The existence of an identity element and associativity, as required by the monoid structure, immediately provide us with a construction for $\id$ and associativity of $\circ$.

$\id$ on $A$ is indeed a function which preserves the structure ($\id \circ \alpha = \alpha = \alpha \circ \id$, $\id(a) = a$) and thus a morphism

2. There exists an associative partial binary operation $\circ$ on the arrows of $\ca{Pno}$
Given three objects $(A, \alpha, a), (B, \beta, b), (C, \gamma, c)$ and two functions $g: A \to B$ and $f: B \to C$ the function $f \circ g: A \to C$ is an arrow in $\ca{Pno}$, that is to say, it preserves structure:
$$(f \circ g) \circ \alpha = f \circ \beta \circ g = \gamma \circ (f \circ g)$$
and
$$(f \circ g)(a) = f(b) = c$$

b) Show that $(\N, \textrm{succ}, 0)$ is a $\ca{Pno}$-object
$\N$ is indeed a Set, $\textrm{succ}$ is indeed an unary function and $0$ is indeed an element of $\N$.

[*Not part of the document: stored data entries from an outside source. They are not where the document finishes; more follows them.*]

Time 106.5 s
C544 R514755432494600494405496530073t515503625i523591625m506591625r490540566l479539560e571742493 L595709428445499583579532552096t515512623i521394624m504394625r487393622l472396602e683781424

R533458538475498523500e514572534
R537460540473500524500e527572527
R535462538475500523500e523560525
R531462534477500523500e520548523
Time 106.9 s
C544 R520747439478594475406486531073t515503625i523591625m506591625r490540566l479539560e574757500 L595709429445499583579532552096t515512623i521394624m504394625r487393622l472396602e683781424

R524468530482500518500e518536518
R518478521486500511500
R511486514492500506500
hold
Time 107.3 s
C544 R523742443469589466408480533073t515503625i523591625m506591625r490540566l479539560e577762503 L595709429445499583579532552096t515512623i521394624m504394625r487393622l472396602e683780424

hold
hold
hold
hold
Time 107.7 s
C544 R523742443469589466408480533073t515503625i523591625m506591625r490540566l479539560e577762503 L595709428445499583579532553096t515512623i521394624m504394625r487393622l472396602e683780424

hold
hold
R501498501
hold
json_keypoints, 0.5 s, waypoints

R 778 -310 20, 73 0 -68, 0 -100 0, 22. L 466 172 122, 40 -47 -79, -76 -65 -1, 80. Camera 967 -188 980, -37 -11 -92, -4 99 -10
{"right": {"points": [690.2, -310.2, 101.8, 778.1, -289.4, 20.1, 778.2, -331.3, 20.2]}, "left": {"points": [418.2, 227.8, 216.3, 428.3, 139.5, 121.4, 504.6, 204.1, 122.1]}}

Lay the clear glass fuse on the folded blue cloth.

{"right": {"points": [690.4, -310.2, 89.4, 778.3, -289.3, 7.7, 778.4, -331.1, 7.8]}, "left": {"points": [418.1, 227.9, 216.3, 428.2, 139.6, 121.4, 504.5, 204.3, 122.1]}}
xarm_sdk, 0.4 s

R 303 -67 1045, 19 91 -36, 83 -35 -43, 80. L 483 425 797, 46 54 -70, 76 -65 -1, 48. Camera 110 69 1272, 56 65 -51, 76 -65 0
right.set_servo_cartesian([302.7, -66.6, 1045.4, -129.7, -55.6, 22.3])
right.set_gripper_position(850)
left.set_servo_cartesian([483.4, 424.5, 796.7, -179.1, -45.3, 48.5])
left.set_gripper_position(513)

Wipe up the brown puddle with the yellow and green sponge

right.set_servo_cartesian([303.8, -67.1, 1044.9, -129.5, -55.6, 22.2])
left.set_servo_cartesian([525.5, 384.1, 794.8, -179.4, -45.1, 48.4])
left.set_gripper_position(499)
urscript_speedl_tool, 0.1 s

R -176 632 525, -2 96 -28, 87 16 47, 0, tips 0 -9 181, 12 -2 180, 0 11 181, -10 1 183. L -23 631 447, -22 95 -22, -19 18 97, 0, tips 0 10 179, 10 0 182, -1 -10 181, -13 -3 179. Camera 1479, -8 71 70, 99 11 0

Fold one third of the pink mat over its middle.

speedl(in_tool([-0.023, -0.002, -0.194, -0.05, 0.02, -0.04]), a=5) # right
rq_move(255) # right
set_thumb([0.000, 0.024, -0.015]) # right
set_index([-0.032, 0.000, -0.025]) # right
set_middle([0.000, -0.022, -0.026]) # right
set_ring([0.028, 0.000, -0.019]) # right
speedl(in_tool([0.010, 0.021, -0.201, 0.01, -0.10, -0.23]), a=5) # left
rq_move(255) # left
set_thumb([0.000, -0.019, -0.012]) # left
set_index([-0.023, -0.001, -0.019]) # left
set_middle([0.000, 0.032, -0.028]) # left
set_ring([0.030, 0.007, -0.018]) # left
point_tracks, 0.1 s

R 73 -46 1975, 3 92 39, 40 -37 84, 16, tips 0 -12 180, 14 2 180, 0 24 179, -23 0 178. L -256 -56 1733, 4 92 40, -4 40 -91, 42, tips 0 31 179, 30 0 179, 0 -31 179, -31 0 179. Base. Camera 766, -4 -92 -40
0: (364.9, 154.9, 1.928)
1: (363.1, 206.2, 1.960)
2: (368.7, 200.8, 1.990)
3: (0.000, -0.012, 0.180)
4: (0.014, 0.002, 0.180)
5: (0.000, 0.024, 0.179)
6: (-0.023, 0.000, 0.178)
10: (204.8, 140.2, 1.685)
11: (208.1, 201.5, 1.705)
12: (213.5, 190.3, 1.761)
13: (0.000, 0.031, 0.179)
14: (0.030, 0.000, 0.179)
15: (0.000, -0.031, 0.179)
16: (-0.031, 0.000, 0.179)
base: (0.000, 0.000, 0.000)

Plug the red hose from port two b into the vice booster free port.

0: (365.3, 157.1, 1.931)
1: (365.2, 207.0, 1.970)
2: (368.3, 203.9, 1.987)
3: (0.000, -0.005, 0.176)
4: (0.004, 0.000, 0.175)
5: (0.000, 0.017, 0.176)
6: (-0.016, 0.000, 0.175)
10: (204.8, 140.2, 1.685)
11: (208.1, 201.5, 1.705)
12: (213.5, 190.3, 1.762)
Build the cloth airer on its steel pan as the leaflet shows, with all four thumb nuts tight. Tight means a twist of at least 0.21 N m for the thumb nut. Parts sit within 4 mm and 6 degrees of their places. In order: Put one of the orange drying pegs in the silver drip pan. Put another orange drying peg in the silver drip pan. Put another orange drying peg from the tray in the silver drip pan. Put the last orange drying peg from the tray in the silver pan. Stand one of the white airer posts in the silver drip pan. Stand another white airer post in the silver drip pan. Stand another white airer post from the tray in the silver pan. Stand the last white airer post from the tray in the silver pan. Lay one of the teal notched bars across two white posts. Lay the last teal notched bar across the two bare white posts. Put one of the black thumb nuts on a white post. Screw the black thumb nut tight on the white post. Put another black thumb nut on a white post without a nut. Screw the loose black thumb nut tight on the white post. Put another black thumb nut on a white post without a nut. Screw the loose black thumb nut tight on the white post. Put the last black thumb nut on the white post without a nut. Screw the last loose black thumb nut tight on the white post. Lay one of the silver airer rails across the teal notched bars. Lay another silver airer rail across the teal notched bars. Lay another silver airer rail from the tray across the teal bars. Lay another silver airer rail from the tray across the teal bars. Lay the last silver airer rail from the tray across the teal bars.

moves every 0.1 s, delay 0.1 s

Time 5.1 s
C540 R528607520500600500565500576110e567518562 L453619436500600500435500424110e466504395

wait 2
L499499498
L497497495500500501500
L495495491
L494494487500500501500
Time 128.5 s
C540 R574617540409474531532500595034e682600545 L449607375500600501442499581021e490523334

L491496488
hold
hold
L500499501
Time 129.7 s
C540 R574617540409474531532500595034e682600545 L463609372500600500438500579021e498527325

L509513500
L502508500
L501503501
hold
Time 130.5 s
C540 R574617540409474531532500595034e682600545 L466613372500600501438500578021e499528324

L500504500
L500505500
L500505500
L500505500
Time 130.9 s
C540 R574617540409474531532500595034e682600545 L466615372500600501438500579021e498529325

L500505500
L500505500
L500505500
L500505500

c) Show that for each $\ca{Pno}$-object $(A, \alpha, a)$ there is an unique arrow
$$\arr{(\N, \textrm{succ}, 0)}{}{(A, \alpha, a)}$$
and describe the behaviour of the carrying function.
We construct a carrying function recursively:
$$\begin{aligned}
f : \N & \to A \\
0 & \mapsto a \\
\textrm{succ}(x) & \mapsto \alpha(f(x))
\end{aligned}$$
$f : \N \to A$ is indeed a morphism and thus an arrow.
Given two morphisms $f : \N \to A$ and $g : \N \to A$ we show that they are pointwise identical by induction over $\N$:
* $f(0) = a = g(0)$
* Given $n \in \N$:
$$(f \circ \mathrm{succ})(n) = (\alpha \circ f)(n) \overset{\text{ind.}}{=} (\alpha \circ g)(n) = (g \circ \mathrm{succ})(n)$$
The morphism maps $\N$ to the transitive closure of $a$ under $\alpha$.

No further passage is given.